We ran a sentiment analysis on a database of nearly 145,000 songs lyrics ranging from the 1940s to early 2000s. Our initial results showed a significant amount of negative sentiment, particularly in songs from later years (Figure 1).
While this could lead to some interesting questions and speculations, we first delved a little further into the data for a closer analysis. After hand-scoring a few hundred songs, we began noticing that quite a few of them were difficult to classify into only one sentiment. Some would start out very negative (perhaps along the lines of losing their job, car, house, etc.) but end with an overriding positive line or two (say, “but then I found you and everything changed”). So here was a possible skew factor: perhaps the sentiment scores were not entirely representative of the data because many songs had mixed sentiment and our system simply detects slightly more negative sentiment than positive in them.

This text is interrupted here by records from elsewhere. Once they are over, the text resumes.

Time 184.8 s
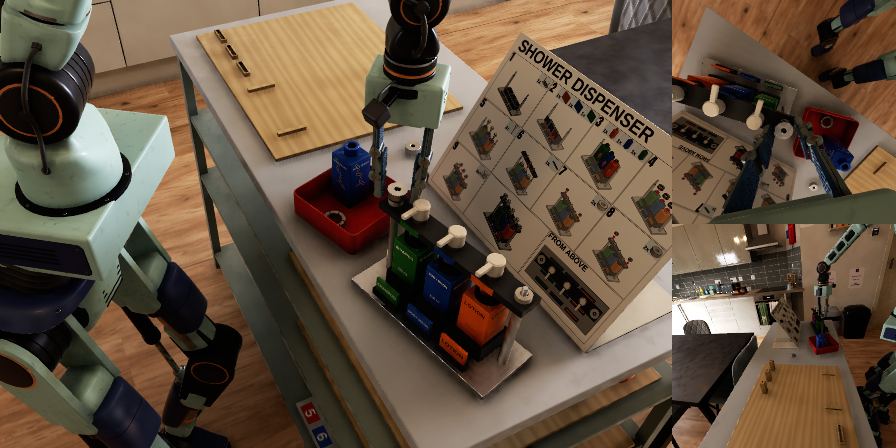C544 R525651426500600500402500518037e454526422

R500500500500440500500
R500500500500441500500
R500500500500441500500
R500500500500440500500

To address this possibility, we approached the analysis from a slightly different angle. We gathered sentiment line by line for each song and then took an average of the sentiment for the first and second halves. We then classified each song into a bucket based on its “sentiment topology” (positive-positive, positive-neutral, positive-negative, neutral-positive, etc.) and graphed these across time (Figure 2).
While there’s a lot going on in this graph, there are a few trends we found:
- Song selections from earlier decades comprised of far more positive songs than more recent selections, going from 47.65% of the songs from 1940 to 1950 to 28.96% of songs released from 1990 to 2000.
- Negative songs reached an apex in the 1990’s at 35.61% and then drew more level with positive songs from 2010 onwards with 32.5% of those songs being negative and 31.88% being positive.
- There were more sentiment-consistent songs than changing songs in the data set (i.e. more positive-positive and negative-negative songs than positive-negative or negative-positive ones).
Our more nuanced analysis shows that our initial conclusion—that song lyrics in general have expressed more negative sentiment—isn’t far off the mark. Our data shows that songs from the middle of the 20th century were overall much more positive than those at the end of the 20th and beginning of the 21st century. Over half of the songs we analyzed were, in fact, consistently either positive or negative, rather than switching between the two. Could this be a sign of a new pessimistic musical generation? Or perhaps a decrease of a “taboo” view around profanity and topics such as depression have led to greater exploration of negative topics.
There are a few next steps to move beyond this preliminary analysis into song sentiment. Increasing the number of songs would greatly strengthen these results. After all, there’s no such thing as too much data. Additionally, normalizing to ensure all musical genres are weighted equally will yield more “scientific” results, as would a look at the international music industry. Music is a complex field and though our analysis is preliminary, it’s pretty neat what you can glean from just a simple text analysis.